9. Hidden costs you will have to afford: Have an Emergency Fund!
There are ALWAYS extras! When you are setting a budget we often forget to include these extras and then fall short: makeup and hair trials, alterations are not always included, it is the right thing to do to include your suppliers at the wedding in your food numbers, extra hours at the venue, food platters for the bridal party when they are getting ready. The groomsmen attire will work out more expensive than the bridesmaids more than likely. Do not assume that you can split your budget equally between the bridal party. Some of these costs are only identifiable over the course of the planning, or right at the end, so saving a little extra will go a long way in minimising stress.
A wedding like ours
Let's get real.
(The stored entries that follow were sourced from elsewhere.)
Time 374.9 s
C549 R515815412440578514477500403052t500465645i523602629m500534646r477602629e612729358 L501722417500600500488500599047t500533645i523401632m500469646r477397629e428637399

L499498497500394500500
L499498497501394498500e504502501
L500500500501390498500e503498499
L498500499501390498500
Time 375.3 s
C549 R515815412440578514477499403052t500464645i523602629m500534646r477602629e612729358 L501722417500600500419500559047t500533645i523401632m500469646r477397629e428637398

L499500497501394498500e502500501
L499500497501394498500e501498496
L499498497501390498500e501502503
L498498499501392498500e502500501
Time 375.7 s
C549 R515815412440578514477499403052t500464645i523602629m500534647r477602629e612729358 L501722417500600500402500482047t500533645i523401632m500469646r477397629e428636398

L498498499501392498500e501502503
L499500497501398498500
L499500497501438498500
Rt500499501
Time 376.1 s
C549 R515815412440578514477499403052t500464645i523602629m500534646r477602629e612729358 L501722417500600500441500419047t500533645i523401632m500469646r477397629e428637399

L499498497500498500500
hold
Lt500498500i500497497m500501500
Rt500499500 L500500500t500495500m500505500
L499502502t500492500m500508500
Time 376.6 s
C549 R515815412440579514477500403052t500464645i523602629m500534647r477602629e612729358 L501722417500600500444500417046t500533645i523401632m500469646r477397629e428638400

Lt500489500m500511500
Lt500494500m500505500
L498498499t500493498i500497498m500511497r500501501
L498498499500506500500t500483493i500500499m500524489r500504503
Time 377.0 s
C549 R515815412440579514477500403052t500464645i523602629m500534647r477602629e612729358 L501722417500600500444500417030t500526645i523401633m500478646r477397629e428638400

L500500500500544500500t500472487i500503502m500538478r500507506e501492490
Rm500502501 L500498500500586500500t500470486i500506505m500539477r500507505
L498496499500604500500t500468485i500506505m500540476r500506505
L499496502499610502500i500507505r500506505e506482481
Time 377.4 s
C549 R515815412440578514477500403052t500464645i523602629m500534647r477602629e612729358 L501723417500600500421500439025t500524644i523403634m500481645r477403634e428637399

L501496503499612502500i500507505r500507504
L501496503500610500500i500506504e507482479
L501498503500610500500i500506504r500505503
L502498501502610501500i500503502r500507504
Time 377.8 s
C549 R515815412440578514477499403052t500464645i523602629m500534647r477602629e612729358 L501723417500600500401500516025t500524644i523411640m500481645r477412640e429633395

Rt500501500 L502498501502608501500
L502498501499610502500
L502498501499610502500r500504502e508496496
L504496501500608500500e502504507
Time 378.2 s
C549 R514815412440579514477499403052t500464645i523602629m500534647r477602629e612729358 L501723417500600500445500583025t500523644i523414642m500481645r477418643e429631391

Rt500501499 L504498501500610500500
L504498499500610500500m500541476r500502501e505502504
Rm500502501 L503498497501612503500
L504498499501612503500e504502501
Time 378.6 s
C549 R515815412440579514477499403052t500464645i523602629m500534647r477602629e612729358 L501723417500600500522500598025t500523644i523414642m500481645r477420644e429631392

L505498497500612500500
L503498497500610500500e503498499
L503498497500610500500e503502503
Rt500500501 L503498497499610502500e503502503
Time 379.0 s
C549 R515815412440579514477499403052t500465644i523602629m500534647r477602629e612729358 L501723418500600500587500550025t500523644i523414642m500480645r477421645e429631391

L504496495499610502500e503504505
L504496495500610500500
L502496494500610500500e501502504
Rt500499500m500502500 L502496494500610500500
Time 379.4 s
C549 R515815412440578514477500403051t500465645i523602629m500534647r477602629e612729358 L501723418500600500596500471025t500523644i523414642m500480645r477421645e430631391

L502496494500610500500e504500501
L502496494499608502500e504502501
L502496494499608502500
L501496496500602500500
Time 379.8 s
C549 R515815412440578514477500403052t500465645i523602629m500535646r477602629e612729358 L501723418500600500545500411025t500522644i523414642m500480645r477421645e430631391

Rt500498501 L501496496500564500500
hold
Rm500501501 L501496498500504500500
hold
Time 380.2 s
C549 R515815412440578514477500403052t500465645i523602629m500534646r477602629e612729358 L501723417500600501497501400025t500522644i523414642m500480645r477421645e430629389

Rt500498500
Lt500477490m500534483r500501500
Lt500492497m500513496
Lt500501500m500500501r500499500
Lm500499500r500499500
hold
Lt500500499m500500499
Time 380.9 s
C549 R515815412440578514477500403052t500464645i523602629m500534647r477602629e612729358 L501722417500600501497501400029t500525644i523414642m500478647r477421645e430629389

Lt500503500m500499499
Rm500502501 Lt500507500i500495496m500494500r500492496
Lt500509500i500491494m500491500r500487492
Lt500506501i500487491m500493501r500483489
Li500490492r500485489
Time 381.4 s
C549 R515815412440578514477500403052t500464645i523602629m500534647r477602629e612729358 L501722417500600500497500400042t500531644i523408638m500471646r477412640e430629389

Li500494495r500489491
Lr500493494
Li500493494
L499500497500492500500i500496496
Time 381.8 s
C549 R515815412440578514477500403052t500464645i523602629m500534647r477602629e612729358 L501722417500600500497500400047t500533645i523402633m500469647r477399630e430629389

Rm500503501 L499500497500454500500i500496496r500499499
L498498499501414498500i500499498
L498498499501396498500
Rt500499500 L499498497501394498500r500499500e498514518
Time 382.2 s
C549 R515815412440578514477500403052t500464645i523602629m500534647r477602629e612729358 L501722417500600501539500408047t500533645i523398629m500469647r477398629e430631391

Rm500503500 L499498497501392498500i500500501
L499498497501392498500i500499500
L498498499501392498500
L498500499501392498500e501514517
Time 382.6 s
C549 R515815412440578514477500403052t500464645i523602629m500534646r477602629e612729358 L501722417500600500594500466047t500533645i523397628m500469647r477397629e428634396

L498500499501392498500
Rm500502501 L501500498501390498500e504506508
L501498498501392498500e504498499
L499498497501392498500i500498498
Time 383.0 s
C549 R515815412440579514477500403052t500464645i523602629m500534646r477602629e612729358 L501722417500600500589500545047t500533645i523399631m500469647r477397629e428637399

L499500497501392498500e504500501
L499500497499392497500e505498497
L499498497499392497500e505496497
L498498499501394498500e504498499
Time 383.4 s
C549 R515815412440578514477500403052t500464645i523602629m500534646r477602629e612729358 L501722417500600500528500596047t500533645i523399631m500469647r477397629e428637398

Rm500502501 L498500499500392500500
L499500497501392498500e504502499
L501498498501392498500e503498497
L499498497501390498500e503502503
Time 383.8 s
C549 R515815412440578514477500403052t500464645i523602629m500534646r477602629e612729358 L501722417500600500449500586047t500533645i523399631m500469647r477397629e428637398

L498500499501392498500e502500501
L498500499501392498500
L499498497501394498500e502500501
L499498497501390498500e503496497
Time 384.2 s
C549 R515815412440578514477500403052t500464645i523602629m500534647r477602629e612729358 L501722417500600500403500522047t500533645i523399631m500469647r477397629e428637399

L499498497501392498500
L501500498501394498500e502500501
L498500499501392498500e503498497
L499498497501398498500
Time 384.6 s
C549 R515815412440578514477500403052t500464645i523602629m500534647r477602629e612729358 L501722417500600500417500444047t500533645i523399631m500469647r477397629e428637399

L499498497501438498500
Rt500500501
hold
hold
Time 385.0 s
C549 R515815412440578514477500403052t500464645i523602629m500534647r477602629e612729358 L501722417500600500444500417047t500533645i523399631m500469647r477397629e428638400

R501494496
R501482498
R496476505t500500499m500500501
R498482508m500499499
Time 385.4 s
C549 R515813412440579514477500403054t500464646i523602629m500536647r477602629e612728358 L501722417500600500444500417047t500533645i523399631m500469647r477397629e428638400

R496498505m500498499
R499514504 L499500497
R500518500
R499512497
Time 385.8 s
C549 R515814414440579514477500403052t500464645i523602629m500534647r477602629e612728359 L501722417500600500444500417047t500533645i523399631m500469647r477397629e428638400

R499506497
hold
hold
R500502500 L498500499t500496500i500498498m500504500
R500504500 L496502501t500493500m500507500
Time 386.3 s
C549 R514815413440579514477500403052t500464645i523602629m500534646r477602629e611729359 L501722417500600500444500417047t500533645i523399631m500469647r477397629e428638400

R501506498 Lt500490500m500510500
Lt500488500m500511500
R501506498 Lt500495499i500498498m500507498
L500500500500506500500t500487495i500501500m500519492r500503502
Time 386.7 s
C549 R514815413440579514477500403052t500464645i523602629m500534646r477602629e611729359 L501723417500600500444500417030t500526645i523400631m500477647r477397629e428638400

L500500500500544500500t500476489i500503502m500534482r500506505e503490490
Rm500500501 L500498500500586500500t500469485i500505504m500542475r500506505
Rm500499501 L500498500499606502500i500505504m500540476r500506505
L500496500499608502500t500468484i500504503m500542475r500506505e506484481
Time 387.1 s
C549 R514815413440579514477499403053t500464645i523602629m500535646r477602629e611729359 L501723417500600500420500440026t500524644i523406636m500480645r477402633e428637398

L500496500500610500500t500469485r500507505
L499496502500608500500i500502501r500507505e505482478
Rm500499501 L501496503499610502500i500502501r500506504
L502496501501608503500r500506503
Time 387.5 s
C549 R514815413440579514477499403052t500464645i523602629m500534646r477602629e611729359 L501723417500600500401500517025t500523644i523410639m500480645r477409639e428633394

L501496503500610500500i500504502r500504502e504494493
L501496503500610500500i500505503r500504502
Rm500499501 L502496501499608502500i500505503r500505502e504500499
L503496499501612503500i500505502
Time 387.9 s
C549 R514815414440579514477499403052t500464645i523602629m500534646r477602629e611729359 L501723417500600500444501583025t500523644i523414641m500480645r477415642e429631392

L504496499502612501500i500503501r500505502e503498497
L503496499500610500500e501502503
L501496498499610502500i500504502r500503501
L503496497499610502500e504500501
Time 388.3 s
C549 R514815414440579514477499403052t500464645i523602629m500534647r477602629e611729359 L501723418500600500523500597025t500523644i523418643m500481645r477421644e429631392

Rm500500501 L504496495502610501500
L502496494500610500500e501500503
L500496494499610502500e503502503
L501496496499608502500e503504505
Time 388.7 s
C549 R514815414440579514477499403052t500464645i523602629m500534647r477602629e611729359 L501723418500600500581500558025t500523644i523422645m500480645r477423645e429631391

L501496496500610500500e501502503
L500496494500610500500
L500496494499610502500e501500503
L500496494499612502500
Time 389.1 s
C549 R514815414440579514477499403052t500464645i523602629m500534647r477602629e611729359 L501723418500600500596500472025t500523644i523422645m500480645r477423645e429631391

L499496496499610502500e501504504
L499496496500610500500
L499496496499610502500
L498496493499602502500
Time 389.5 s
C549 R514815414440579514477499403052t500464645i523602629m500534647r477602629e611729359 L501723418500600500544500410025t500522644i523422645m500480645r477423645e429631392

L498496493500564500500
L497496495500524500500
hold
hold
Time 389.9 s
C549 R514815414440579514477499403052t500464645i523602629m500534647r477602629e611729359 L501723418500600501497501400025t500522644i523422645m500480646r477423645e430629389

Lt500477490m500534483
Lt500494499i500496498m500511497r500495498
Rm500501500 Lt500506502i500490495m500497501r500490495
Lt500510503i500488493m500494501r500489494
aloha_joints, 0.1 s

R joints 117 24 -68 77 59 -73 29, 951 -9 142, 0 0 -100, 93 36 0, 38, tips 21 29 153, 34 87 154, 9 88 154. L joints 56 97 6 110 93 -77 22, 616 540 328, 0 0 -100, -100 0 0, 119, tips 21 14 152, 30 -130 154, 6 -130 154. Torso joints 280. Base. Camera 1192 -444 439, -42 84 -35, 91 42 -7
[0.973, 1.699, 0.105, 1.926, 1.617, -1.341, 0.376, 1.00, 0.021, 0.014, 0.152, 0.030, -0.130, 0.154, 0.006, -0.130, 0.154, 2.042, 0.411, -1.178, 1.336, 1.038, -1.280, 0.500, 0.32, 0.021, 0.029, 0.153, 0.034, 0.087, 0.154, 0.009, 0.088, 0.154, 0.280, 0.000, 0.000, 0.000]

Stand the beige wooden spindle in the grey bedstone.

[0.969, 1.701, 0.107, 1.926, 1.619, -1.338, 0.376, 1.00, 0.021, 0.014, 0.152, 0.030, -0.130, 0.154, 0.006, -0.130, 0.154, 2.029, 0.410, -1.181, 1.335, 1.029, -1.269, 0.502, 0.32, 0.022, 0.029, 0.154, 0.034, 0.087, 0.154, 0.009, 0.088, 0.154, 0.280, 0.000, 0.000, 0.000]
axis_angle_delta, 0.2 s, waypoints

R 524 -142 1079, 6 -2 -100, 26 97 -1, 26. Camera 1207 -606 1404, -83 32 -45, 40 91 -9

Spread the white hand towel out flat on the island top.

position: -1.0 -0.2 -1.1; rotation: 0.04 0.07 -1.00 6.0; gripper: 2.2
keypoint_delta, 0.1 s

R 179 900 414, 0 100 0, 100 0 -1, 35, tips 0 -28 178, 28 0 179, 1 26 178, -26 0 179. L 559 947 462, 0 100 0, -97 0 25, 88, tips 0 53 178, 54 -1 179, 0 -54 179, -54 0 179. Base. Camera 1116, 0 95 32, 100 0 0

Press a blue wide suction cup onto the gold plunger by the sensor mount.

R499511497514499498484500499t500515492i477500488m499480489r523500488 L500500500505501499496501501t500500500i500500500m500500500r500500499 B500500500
There are many websites that showcase the cost of weddings overseas but what does a wedding like ours cost in South Africa? Here is a list of the wedding day essentials to give you an indication of costs in the industry.
*figures are based on 2018 pricing
*pricing is an estimates, discounts may have applied.
Venue (Inimitable), excluding flowers, decor and rentals
R28 000
Food by Andrew Dapper R110 000
Photographer & Videographer (Shanay Greene) R21 600
DJ (Purple Tomato) R5 800
Bands (The Morning After & Soloists Robyn and Dean)
R16 000
Wedding Dress & Accessories (Bridal Room, White Lilly Bridal, Steve Madden)
R30 000
Pinata Cake filled with Lindt chocolates R800
Bridal Party Attire (Bibi Rouge & Zara) R15 000
Make Up & Hair for Bride and Bridal Party R13 000
I want to reiterate that there is no right or wrong budget. Whether you are a bride with a small budget, a DIY bride, a do-nothing-yourself bride, a bride who doesn’t have a budget: love and joy do not discriminate! This is your wedding day, the day you will commit yourself, your heart and your life to your person, and it will forever be the most beautiful day of your lives. It doesn’t matter what anyone else can or is willing or is able to spend on their wedding day, because at the end of that magical night we all fall asleep the same: Married to Our Soulmate.